Um leilão de 179 animais do Zoológico de Sapucaia do Sul chamou atenção pelo ineditismo da iniciativa: os que derem os maiores lances poderão levar para casa cisnes-negros, pavões, jegues e pôneis. O pregão está marcado para 14 de janeiro e será totalmente virtual. Foram autorizadas visitas para que os interessados examinem os bichos com os próprios olhos.
Embora apoiadores da causa animal tenham criticado o leilão, especialistas defendem que a venda de alguns animais domésticos feita por zoológicos é adequada para controle populacional, evitando uma série de riscos, como disputa por território e propagação de doenças.
Como cisnes-negros, pavões, jegues e pôneis são consideradas espécies domésticas pelo Ibama, e não silvestres, não há restrições legais para sua comercialização. Embora seja o primeiro leilão feito pelo Zoológico de Sapucaia do Sul, fundado em 1962, não é a primeira vez que o órgão vende cisnes-negros, algo que aconteceu em outros momentos durante a gestão da Fundação Zoobotânica, extinta em 2018. Desde então, o espaço é de responsabilidade da Secretaria Estadual do Meio Ambiente e Infraestrutura (Sema).

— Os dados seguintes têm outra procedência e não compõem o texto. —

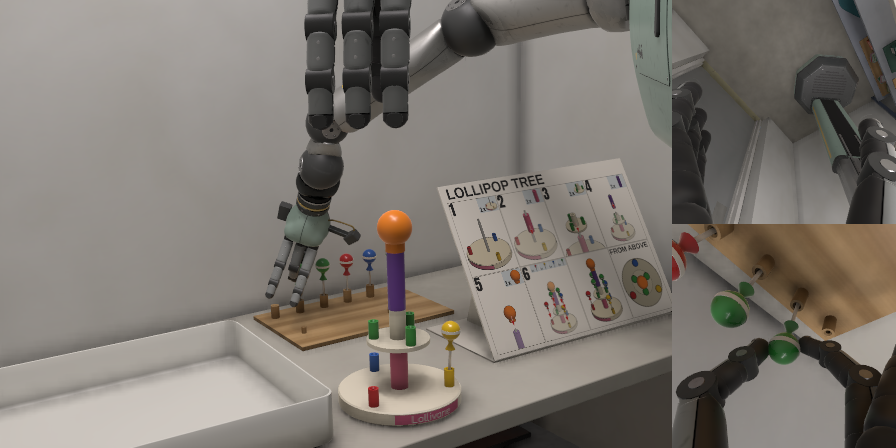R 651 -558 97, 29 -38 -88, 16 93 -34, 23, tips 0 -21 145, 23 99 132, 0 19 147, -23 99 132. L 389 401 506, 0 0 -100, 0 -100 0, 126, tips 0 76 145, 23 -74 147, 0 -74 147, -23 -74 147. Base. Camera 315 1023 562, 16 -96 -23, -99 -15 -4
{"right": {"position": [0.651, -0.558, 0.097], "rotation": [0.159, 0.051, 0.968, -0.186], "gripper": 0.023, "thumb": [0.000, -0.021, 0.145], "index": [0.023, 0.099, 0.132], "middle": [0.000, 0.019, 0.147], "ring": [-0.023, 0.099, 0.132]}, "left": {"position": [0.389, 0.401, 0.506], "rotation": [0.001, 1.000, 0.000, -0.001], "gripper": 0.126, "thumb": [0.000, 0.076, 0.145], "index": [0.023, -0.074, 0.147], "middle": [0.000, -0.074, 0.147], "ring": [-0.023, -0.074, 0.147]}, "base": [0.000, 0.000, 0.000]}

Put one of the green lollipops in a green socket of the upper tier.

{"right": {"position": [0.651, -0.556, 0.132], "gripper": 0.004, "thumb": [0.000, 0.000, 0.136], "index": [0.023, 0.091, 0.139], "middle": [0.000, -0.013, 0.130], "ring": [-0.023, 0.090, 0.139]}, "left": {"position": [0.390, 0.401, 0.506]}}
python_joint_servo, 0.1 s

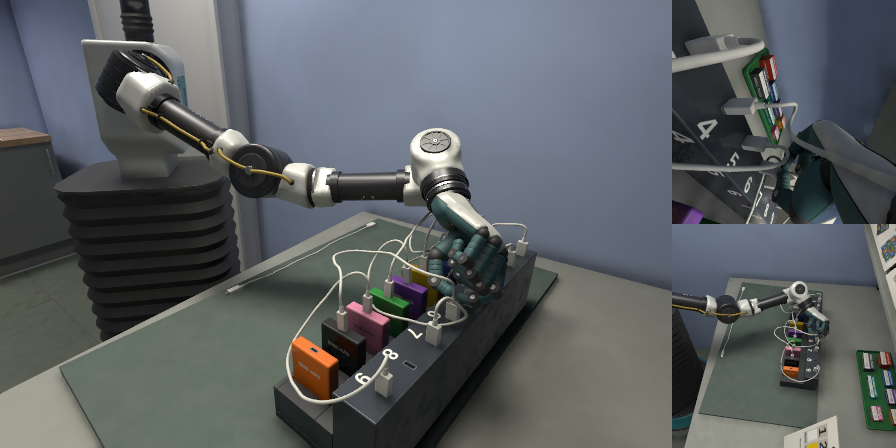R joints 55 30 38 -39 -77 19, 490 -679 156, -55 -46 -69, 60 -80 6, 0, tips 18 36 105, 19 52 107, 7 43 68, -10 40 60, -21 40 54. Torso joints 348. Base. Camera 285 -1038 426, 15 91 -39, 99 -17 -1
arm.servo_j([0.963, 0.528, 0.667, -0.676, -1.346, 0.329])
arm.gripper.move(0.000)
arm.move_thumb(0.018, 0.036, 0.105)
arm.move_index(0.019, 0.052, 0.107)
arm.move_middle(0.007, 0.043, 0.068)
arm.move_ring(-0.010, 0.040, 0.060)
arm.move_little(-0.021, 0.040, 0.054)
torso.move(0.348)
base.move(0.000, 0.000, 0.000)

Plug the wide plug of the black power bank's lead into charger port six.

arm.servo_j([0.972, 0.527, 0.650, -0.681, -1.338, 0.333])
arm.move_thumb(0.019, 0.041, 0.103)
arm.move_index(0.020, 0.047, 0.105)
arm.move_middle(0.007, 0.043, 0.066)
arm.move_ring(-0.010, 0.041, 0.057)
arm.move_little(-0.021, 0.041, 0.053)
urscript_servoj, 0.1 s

O motivo para o leilão, segundo anúncio da Sema e da equipe técnica do zoológico, é evitar a superpopulação de animais e garantir bem-estar aos que ficam. Contudo, a Agência de Notícias de Direitos Animais (Anda) viu no pregão uma forma de lucrar com os bichos. "O leilão acende um alerta sobre como os animais aprisionados em zoológico são tratados. A decisão reforça a objetificação dos animais, dando a entender que eles são mercadorias e não seres sencientes com direitos próprios", diz texto do veículo publicado em 26 de dezembro de 2024.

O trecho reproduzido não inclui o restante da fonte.